Hollywood loves magicians. It is easy to see why: illusion is at the heart of the director’s art, the mirage on screen is a deception of light, sound and hollow sets in which actors pretend to be what they are not; and Hollywood is nothing if not self-regarding.
Neil Burger’s adaptation of Steven Millhauser’s beguiling short story, Eisenheim the Illusionist, continues that tradition, making sly nods at the medium through which he tells the story and the melodramas that feed it (notably the 1889 Mayerling Incident, which scandalised Imperial Austria).
Eisenheim (Edward Norton) is a magician, who mesmerises the poor in fin de sicle Vienna with tricks that have them believing he is more demon than man. His popularity – and the superstition that follow him – irritates Crown Prince Leopold (played with arch malevolence by Rufus Sewell), a modern man of science, heir to the Austrian crown and cruel as an angry poacher. Leopold is determined to uncover the illusionist’s secrets and show science triumphant over primitive trickery.
But Leopold fails to realise that one secret underpins all others for Eisenheim. As a child he had a clandestine love affair with the beautiful aristocratic Sophie (Jessica Biel), who is now betrothed for political reasons to Leopold.
What follows is a standard wrong-side-of-the-tracks love story interweaved with a metaphysical meditation on the nature of illusion, the role of belief and the corruption of science, delivered with a sleight of hand with which Eisenheim himself would be proud.
The sleight of hand is largely due to the wonderful Paul Giametti (Sideways), who plays Leopold’s lugubrious henchman, Inspector Uhl, charged with running Eisenheim out of town. Uhl is beguiled by the magician. Something of an amateur conjuror, his admiration for the trickster matches his contempt for his dissolute boss.
The relationship between Uhl, Eisenheim and Leopold is the central joy of the film. The chemistry between Giametti and Norton is perfect. Norton plays with his adversaries, bantering with them through tricks one wishes were real, and which transform his enemies.
Burger’s clever script subtly conveys an underlying theme in Millhauser’s short story: the role of belief in society. While science in the form of Prince Leopold offers concrete solutions to everyday woes, what gives people hope is something that does not exist, something that transcends the mundane. As an image of the priesthood it is benign, though hardly flattering. Science and spirituality are needed to temper the other’s excess.

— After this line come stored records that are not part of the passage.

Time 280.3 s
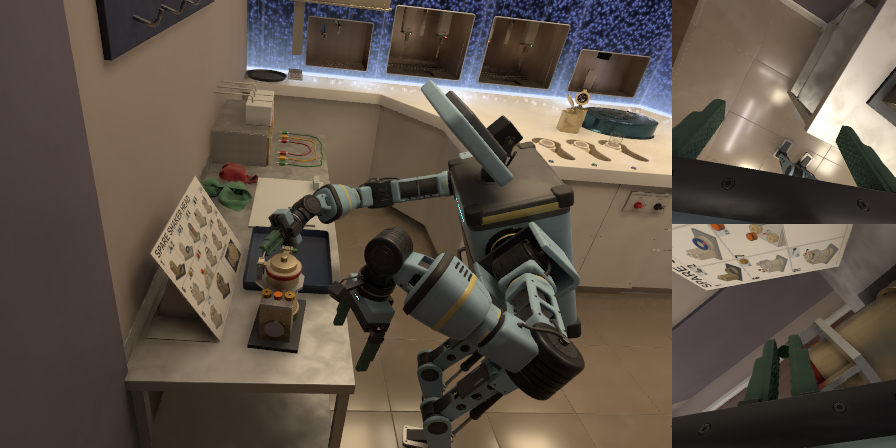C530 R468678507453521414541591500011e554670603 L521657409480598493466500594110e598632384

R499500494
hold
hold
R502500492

The only weak point is Sophie, who is played with whimpering stiffness by Jessica Biel (yet another Scarlett Johanssen look-a-like and equally untalented). Biel is too young and unsophisticated for the role. The idea that Eisenheim would travel the world to expunge his passion for her or that Leopold would see her as a political player with whom he could forge an alliance to overthrow his father is incredible. Still she looks pretty as the Viennese vistas – shot in gorgeous muted tones – the only dull point on a lush landscape.